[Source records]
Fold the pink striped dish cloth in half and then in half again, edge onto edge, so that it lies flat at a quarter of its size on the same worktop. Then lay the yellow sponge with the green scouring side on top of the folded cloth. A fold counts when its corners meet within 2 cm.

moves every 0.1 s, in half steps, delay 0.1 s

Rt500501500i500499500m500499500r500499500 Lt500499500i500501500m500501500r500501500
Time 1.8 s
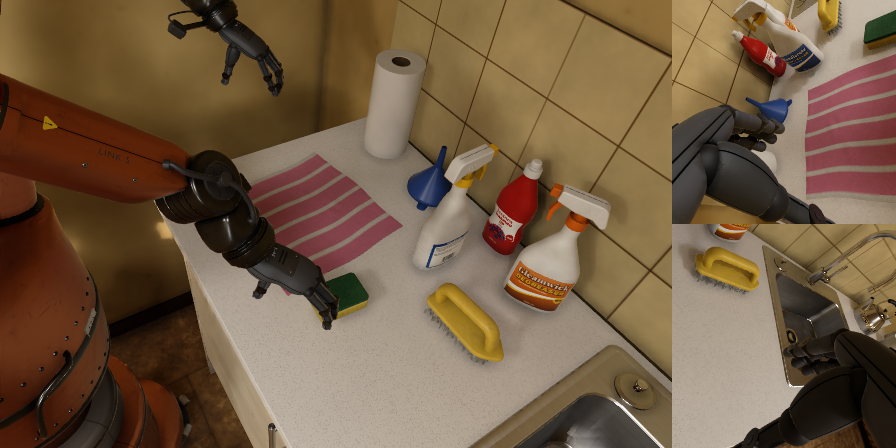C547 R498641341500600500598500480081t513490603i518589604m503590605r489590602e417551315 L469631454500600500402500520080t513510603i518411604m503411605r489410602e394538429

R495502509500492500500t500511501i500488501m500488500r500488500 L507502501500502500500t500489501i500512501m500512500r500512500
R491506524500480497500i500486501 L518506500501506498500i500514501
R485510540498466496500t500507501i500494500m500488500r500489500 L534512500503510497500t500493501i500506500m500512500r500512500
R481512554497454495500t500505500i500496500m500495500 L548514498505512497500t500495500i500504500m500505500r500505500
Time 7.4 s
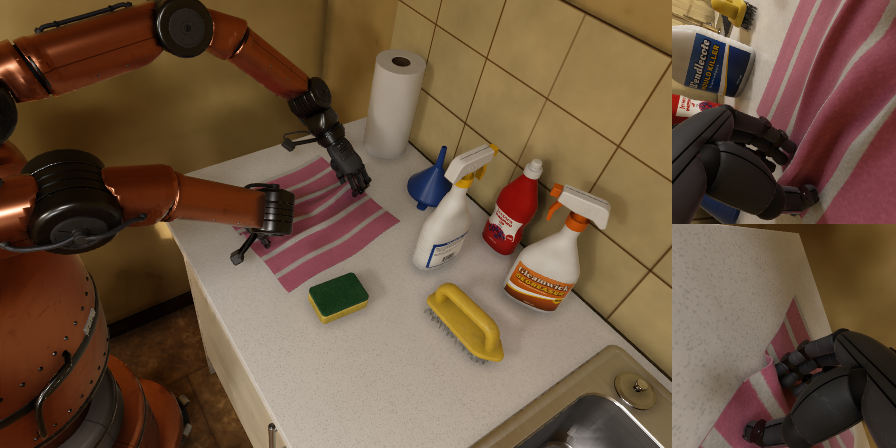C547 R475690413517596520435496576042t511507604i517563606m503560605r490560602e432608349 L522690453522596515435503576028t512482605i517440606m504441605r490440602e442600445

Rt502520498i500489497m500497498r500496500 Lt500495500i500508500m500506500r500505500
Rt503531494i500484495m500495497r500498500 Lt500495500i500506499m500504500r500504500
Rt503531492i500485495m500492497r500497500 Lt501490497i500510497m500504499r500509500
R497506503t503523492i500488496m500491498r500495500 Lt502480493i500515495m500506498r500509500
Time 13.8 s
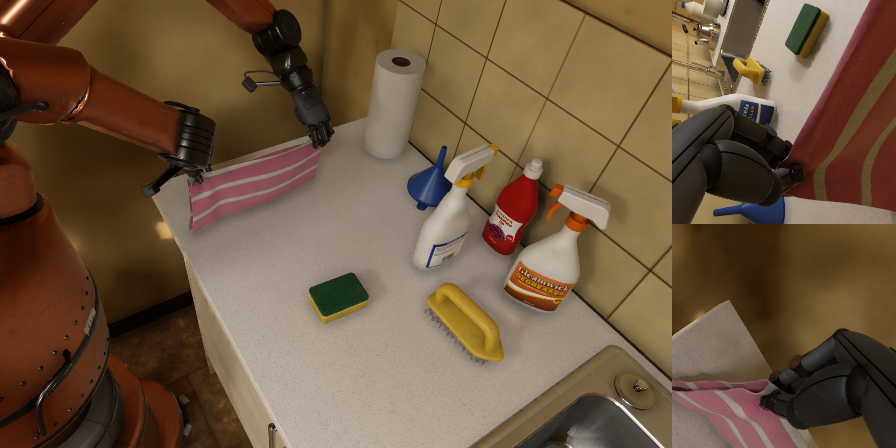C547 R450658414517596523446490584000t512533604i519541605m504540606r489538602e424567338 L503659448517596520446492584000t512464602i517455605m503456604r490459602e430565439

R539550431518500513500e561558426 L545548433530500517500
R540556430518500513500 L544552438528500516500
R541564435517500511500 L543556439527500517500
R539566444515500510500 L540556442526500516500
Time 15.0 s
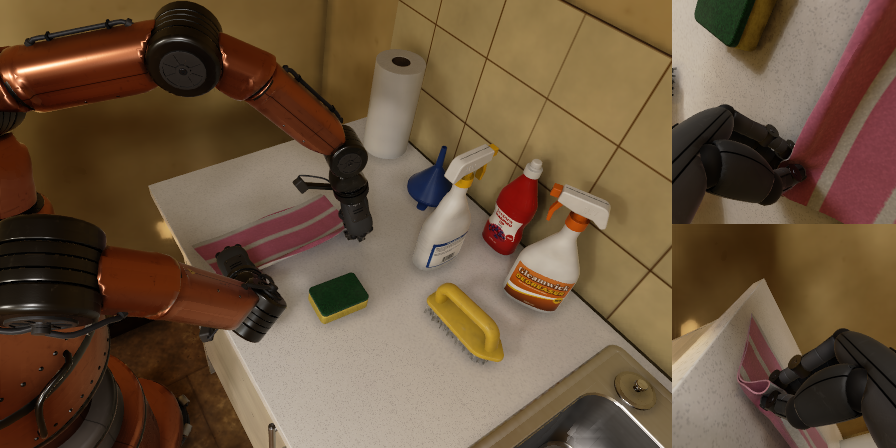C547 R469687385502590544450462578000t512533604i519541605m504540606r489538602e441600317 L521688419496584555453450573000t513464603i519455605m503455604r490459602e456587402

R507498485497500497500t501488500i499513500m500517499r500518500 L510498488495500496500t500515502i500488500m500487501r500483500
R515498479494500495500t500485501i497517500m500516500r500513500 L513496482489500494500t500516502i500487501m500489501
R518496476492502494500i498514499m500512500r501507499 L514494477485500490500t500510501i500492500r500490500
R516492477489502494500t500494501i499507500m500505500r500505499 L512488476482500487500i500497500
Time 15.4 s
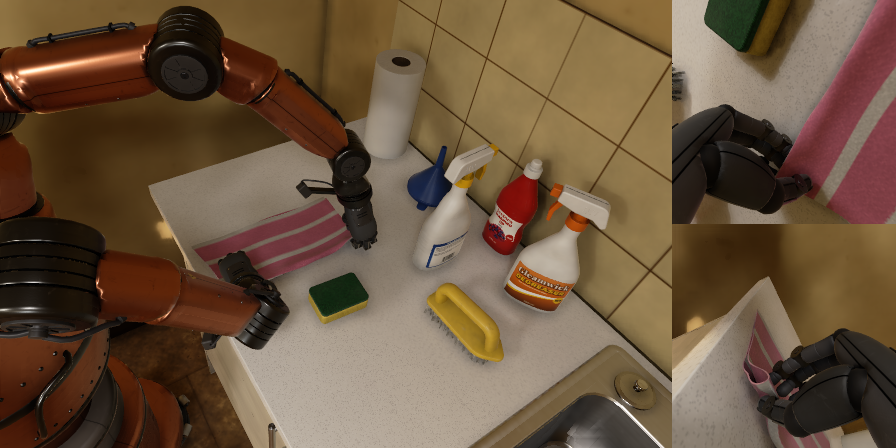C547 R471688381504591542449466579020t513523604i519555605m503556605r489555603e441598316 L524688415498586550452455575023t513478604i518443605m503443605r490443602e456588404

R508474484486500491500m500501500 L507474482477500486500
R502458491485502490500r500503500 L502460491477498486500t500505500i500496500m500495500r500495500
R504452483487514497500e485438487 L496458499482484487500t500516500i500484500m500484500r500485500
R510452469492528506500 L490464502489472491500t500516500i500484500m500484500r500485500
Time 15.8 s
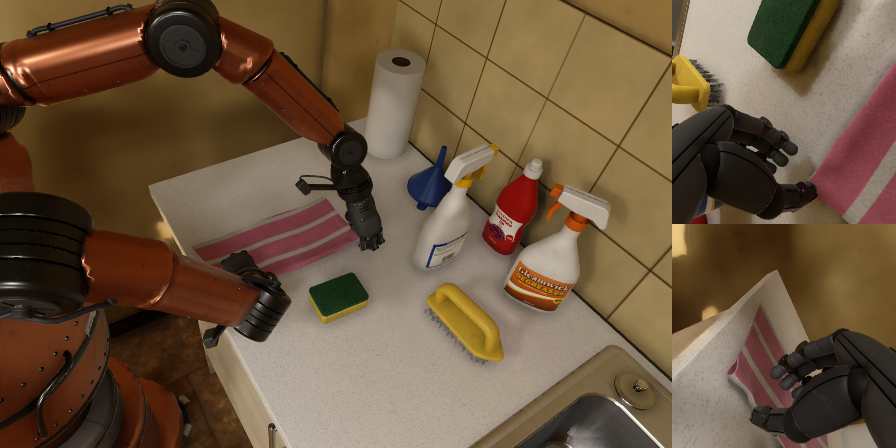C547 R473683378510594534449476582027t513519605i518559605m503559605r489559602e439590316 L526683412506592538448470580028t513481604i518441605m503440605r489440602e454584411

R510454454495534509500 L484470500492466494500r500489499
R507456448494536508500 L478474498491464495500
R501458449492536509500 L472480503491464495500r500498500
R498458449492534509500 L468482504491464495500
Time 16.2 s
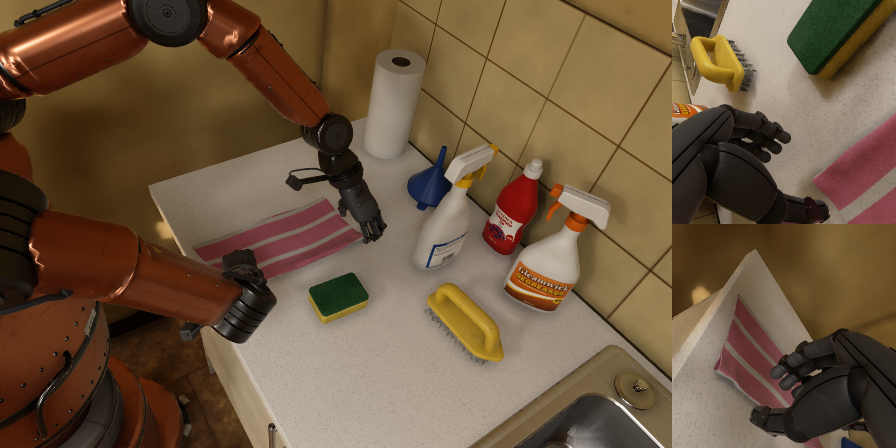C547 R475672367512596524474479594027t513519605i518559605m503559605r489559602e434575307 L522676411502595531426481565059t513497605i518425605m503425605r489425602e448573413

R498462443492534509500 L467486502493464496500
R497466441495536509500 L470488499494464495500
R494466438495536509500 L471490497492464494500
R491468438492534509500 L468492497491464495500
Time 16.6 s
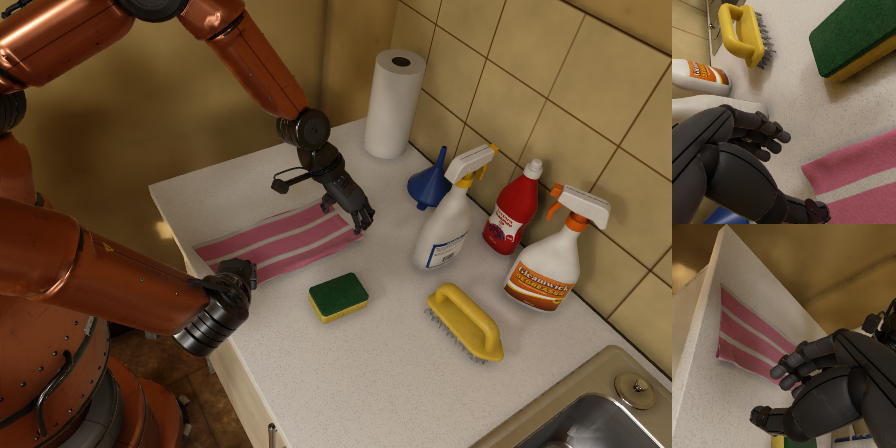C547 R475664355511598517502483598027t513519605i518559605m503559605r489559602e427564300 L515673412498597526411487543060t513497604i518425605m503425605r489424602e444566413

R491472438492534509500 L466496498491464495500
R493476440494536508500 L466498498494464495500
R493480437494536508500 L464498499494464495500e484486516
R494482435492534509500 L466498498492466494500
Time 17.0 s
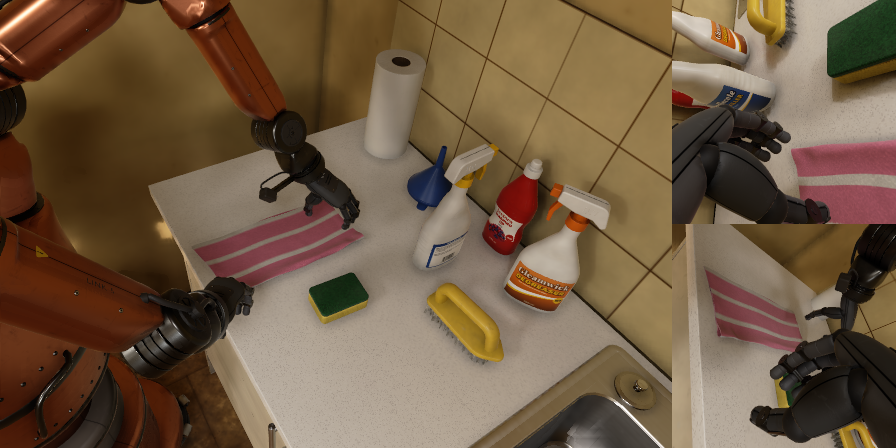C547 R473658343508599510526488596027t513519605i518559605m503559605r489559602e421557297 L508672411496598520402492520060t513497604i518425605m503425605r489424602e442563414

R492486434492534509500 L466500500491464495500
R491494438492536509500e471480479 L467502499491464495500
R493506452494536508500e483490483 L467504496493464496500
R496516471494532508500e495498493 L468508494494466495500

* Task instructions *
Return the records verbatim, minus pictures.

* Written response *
Fold the pink striped dish cloth in half and then in half again, edge onto edge, so that it lies flat at a quarter of its size on the same worktop. Then lay the yellow sponge with the green scouring side on top of the folded cloth. A fold counts when its corners meet within 2 cm.

moves every 0.1 s, in half steps, delay 0.1 s

Rt500501500i500499500m500499500r500499500 Lt500499500i500501500m500501500r500501500
Time 1.8 s
C547 R498641341500600500598500480081t513490603i518589604m503590605r489590602e417551315 L469631454500600500402500520080t513510603i518411604m503411605r489410602e394538429

R495502509500492500500t500511501i500488501m500488500r500488500 L507502501500502500500t500489501i500512501m500512500r500512500
R491506524500480497500i500486501 L518506500501506498500i500514501
R485510540498466496500t500507501i500494500m500488500r500489500 L534512500503510497500t500493501i500506500m500512500r500512500
R481512554497454495500t500505500i500496500m500495500 L548514498505512497500t500495500i500504500m500505500r500505500
Time 7.4 s
C547 R475690413517596520435496576042t511507604i517563606m503560605r490560602e432608349 L522690453522596515435503576028t512482605i517440606m504441605r490440602e442600445

Rt502520498i500489497m500497498r500496500 Lt500495500i500508500m500506500r500505500
Rt503531494i500484495m500495497r500498500 Lt500495500i500506499m500504500r500504500
Rt503531492i500485495m500492497r500497500 Lt501490497i500510497m500504499r500509500
R497506503t503523492i500488496m500491498r500495500 Lt502480493i500515495m500506498r500509500
Time 13.8 s
C547 R450658414517596523446490584000t512533604i519541605m504540606r489538602e424567338 L503659448517596520446492584000t512464602i517455605m503456604r490459602e430565439

R539550431518500513500e561558426 L545548433530500517500
R540556430518500513500 L544552438528500516500
R541564435517500511500 L543556439527500517500
R539566444515500510500 L540556442526500516500
Time 15.0 s
C547 R469687385502590544450462578000t512533604i519541605m504540606r489538602e441600317 L521688419496584555453450573000t513464603i519455605m503455604r490459602e456587402

R507498485497500497500t501488500i499513500m500517499r500518500 L510498488495500496500t500515502i500488500m500487501r500483500
R515498479494500495500t500485501i497517500m500516500r500513500 L513496482489500494500t500516502i500487501m500489501
R518496476492502494500i498514499m500512500r501507499 L514494477485500490500t500510501i500492500r500490500
R516492477489502494500t500494501i499507500m500505500r500505499 L512488476482500487500i500497500
Time 15.4 s
C547 R471688381504591542449466579020t513523604i519555605m503556605r489555603e441598316 L524688415498586550452455575023t513478604i518443605m503443605r490443602e456588404

R508474484486500491500m500501500 L507474482477500486500
R502458491485502490500r500503500 L502460491477498486500t500505500i500496500m500495500r500495500
R504452483487514497500e485438487 L496458499482484487500t500516500i500484500m500484500r500485500
R510452469492528506500 L490464502489472491500t500516500i500484500m500484500r500485500
Time 15.8 s
C547 R473683378510594534449476582027t513519605i518559605m503559605r489559602e439590316 L526683412506592538448470580028t513481604i518441605m503440605r489440602e454584411

R510454454495534509500 L484470500492466494500r500489499
R507456448494536508500 L478474498491464495500
R501458449492536509500 L472480503491464495500r500498500
R498458449492534509500 L468482504491464495500
Time 16.2 s
C547 R475672367512596524474479594027t513519605i518559605m503559605r489559602e434575307 L522676411502595531426481565059t513497605i518425605m503425605r489425602e448573413

R498462443492534509500 L467486502493464496500
R497466441495536509500 L470488499494464495500
R494466438495536509500 L471490497492464494500
R491468438492534509500 L468492497491464495500
Time 16.6 s
C547 R475664355511598517502483598027t513519605i518559605m503559605r489559602e427564300 L515673412498597526411487543060t513497604i518425605m503425605r489424602e444566413

R491472438492534509500 L466496498491464495500
R493476440494536508500 L466498498494464495500
R493480437494536508500 L464498499494464495500e484486516
R494482435492534509500 L466498498492466494500
Time 17.0 s
C547 R473658343508599510526488596027t513519605i518559605m503559605r489559602e421557297 L508672411496598520402492520060t513497604i518425605m503425605r489424602e442563414

R492486434492534509500 L466500500491464495500
R491494438492536509500e471480479 L467502499491464495500
R493506452494536508500e483490483 L467504496493464496500
R496516471494532508500e495498493 L468508494494466495500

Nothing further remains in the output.